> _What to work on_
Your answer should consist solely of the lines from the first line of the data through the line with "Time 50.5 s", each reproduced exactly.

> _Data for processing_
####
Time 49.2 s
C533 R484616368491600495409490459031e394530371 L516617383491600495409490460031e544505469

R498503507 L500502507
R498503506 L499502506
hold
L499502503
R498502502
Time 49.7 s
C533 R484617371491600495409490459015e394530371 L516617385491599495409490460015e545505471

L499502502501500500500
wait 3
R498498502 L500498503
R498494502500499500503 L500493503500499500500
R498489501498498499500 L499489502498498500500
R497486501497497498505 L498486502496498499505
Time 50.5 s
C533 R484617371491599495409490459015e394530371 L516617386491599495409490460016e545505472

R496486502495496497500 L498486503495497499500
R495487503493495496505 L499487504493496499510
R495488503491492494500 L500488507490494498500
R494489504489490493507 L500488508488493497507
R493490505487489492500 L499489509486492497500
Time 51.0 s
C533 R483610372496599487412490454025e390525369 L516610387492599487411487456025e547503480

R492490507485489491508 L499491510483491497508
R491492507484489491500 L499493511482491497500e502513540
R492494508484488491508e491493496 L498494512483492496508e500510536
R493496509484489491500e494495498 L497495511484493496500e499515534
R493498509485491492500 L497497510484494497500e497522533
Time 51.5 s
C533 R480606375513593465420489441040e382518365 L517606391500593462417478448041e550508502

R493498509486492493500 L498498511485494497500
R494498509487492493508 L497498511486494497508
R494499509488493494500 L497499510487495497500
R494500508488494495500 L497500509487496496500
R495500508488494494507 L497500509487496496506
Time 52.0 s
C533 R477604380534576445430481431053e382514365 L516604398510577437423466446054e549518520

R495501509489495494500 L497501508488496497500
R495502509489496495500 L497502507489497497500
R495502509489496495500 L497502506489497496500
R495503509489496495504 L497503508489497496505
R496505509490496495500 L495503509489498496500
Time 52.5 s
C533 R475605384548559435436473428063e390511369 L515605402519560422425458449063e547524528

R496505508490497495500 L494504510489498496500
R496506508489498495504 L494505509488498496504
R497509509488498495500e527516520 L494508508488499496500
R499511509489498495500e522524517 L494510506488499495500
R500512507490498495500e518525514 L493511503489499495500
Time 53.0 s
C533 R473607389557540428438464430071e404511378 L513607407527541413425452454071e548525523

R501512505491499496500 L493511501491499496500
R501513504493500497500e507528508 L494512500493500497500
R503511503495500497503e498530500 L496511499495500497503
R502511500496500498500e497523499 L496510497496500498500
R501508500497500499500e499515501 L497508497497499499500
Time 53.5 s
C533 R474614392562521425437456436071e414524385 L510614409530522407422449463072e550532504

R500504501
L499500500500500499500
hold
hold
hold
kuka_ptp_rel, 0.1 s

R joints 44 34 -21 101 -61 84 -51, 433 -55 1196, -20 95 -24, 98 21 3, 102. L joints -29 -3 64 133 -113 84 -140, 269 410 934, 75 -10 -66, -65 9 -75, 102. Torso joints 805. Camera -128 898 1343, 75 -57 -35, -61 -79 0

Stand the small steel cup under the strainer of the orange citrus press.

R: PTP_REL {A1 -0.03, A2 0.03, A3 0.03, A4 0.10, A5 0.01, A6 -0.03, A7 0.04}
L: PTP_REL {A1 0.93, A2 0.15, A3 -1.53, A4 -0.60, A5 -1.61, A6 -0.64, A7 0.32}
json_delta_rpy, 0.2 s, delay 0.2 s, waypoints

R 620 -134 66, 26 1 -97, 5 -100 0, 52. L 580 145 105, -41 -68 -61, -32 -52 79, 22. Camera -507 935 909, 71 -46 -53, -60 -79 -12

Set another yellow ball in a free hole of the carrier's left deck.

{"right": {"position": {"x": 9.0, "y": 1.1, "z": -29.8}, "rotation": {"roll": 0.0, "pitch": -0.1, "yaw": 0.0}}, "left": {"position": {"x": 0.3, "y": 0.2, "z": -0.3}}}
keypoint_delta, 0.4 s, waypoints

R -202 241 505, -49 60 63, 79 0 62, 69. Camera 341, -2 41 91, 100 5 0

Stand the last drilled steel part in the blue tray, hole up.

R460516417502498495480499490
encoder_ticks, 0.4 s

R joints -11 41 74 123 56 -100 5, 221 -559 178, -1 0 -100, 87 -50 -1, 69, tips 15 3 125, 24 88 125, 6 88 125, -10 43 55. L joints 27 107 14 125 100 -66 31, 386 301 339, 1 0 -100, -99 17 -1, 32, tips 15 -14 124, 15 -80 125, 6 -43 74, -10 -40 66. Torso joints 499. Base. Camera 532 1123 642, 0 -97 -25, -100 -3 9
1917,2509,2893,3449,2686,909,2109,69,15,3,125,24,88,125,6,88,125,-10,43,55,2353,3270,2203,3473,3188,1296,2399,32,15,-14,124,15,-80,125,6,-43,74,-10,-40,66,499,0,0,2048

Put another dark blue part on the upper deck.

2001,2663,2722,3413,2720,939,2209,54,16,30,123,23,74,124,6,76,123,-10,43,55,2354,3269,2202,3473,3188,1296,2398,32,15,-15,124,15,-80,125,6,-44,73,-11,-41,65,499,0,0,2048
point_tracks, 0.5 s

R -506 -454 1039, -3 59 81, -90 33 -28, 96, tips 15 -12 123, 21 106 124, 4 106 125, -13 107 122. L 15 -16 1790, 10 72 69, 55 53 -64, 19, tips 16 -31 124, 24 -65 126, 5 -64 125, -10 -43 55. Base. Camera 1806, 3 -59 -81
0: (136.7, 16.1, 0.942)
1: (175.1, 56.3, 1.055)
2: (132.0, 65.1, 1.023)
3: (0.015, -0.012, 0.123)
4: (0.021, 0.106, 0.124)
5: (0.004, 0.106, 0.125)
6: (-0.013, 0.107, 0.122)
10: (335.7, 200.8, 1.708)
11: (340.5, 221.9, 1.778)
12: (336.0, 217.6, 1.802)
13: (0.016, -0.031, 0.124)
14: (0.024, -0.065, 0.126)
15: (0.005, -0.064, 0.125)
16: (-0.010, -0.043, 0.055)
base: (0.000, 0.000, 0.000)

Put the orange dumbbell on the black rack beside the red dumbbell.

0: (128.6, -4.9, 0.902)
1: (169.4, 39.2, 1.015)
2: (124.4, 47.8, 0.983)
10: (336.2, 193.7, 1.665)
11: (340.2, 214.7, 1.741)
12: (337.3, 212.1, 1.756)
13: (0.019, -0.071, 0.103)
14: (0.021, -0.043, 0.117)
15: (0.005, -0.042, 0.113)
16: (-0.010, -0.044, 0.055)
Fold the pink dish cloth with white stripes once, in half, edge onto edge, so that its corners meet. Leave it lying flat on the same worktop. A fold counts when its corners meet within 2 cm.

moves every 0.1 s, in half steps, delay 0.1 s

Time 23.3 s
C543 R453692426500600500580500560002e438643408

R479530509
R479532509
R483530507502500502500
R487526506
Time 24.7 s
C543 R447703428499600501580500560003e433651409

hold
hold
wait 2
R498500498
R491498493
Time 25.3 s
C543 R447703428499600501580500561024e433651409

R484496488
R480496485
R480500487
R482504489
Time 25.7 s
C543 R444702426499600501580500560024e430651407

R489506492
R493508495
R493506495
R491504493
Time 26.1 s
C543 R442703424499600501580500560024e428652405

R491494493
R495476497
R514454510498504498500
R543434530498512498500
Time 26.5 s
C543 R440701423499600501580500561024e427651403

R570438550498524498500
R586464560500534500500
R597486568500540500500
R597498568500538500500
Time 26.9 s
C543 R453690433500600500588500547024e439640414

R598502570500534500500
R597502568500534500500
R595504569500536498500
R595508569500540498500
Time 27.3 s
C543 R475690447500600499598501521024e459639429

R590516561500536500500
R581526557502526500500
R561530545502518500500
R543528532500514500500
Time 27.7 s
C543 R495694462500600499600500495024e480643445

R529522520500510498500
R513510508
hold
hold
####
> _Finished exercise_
Time 49.2 s
C533 R484616368491600495409490459031e394530371 L516617383491600495409490460031e544505469

R498503507 L500502507
R498503506 L499502506
hold
L499502503
R498502502
Time 49.7 s
C533 R484617371491600495409490459015e394530371 L516617385491599495409490460015e545505471

L499502502501500500500
wait 3
R498498502 L500498503
R498494502500499500503 L500493503500499500500
R498489501498498499500 L499489502498498500500
R497486501497497498505 L498486502496498499505
Time 50.5 s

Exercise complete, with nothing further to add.